# Deterministic and stochastic properties of self-similar Rayleigh-Taylor   mixing induced by space-varying acceleration

**Authors:** Arun Pandian, Snezhana I. Abarzhi

arXiv: 1902.04497 · 2019-02-13

## TL;DR

This paper investigates the properties of self-similar Rayleigh-Taylor mixing induced by space-varying acceleration, using group theory and stochastic modeling to understand deterministic and statistical behaviors across different regimes.

## Contribution

It introduces a novel analysis of Rayleigh-Taylor mixing with variable acceleration, identifying critical exponents and invariant quantities that distinguish different mixing types.

## Key findings

- Self-similar mixing can be Rayleigh-Taylor or Richtmyer-Meshkov type depending on acceleration exponent.
- A critical exponent separates the two mixing regimes.
- Invariant quantities characterize the different types of mixing.

## Abstract

Rayleigh-Taylor interfacial mixing has critical importance in a broad range of processes in nature and technology.

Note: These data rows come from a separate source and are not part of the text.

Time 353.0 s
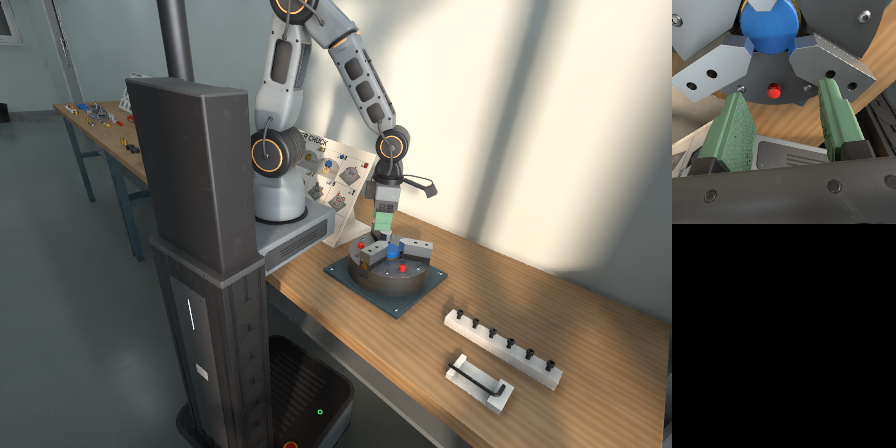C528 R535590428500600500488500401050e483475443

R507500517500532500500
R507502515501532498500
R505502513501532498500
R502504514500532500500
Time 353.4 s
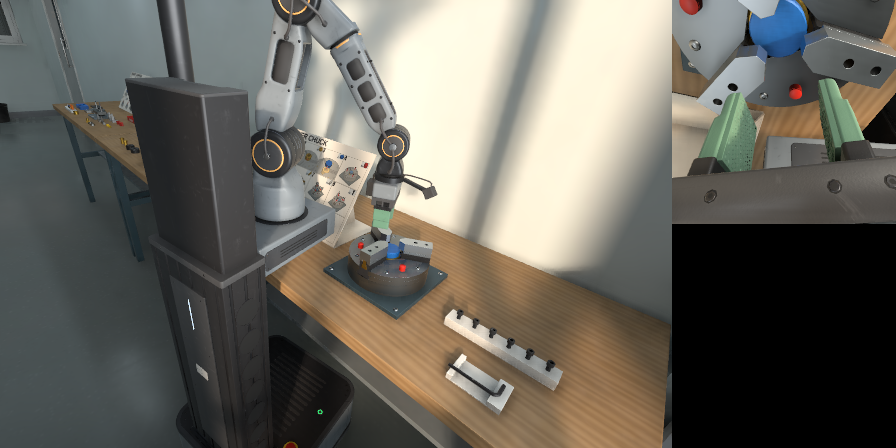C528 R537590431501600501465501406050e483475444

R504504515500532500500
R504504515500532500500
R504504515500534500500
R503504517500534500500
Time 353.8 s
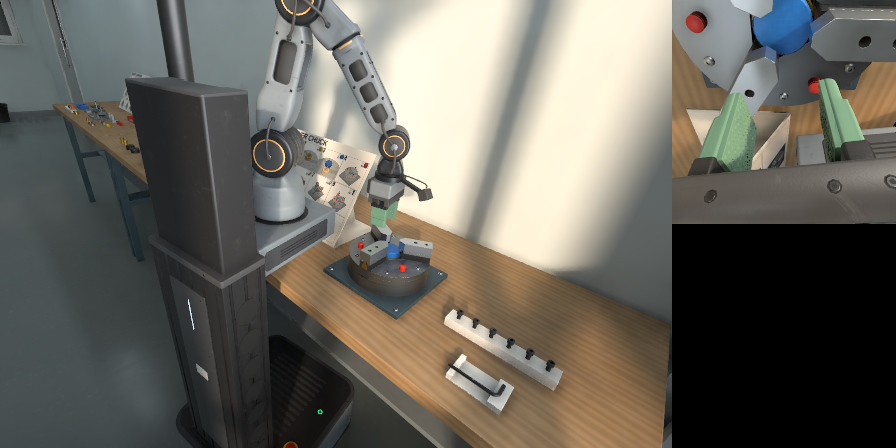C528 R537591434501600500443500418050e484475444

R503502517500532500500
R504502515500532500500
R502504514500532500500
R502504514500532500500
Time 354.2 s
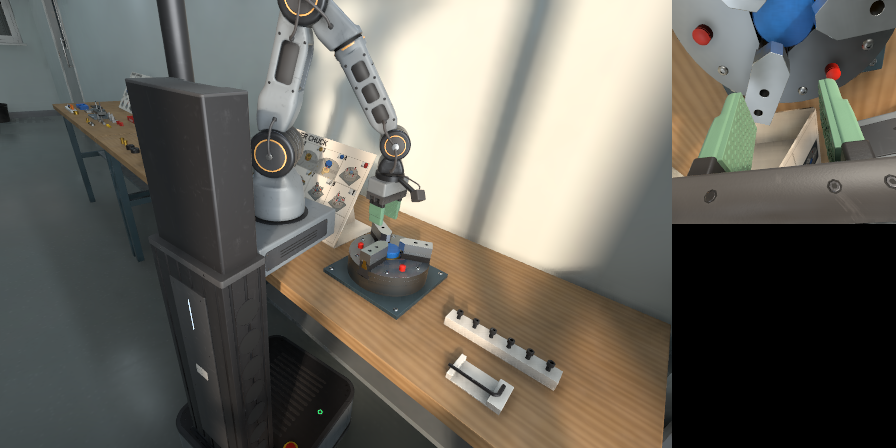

In most instances Rayleigh-Taylor dynamics is induced by variable acceleration, whereas the bulk of existing studies is focused on the cases of constant and impulsive accelerations referred respectively as classical Rayleigh-Taylor and classical Richtmyer-Meshkov dynamics. In this work we consider Rayleigh-Taylor mixing induced by variable acceleration with power-law dependence on the spatial coordinate in the acceleration direction. We apply group theory and momentum model to find deterministic asymptotic solutions for self-similar RT mixing. We further augment momentum model with a stochastic process to study numerically the effect of fluctuations on statistical properties of self-similar mixing in a broad parameter regime. We reveal that self-similar mixing can be Rayleigh-Taylor-type and Richtmyer-Meshkov type depending on the acceleration exponent. We further find the value of critical exponent separating Rayleigh-Taylor-type mixing and Richtmyer-Meshkov-type mixing, and identify invariant quantities characterizing Rayleigh-Taylor-type mixing and Richtmyer-Meshkov-type mixing.